The separation that matters

The App Server architecture has one implication worth holding onto: the protocol is the interface, not the implementation. If OpenAI changes the internal model or the agent’s reasoning approach, the JSON-RPC contract stays stable. Embedding applications code against message types and method names, not against model internals.

The approval and tool-use flows can also be extended without touching the agent. An embedding application can implement custom tool handlers for domain-specific operations, policy-based auto-approval for low-risk file writes, or rich diff UIs with inline comment support. The protocol defines the seams; both sides evolve independently behind them.

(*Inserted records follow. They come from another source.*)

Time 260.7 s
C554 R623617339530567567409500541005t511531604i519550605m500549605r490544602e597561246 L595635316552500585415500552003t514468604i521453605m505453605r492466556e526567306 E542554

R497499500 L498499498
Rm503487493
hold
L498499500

The Codex CLI open-sourced in April 2025 took a simpler approach, driving the Responses API directly from a terminal where a human watches stdout. That is appropriate for a single-user command-line tool. The App Server trades that simplicity for the expressiveness required when the embedding application needs programmatic control over every step of execution: knowing when the agent reads a file, approving each shell command, previewing every diff before commit.

For anyone building a coding assistant into an IDE, a web application, or a CI pipeline, the bidirectional JSON-RPC model is the design worth understanding. It is a considered answer to what agent embedding actually requires, shaped by the same constraints that produced LSP a decade earlier.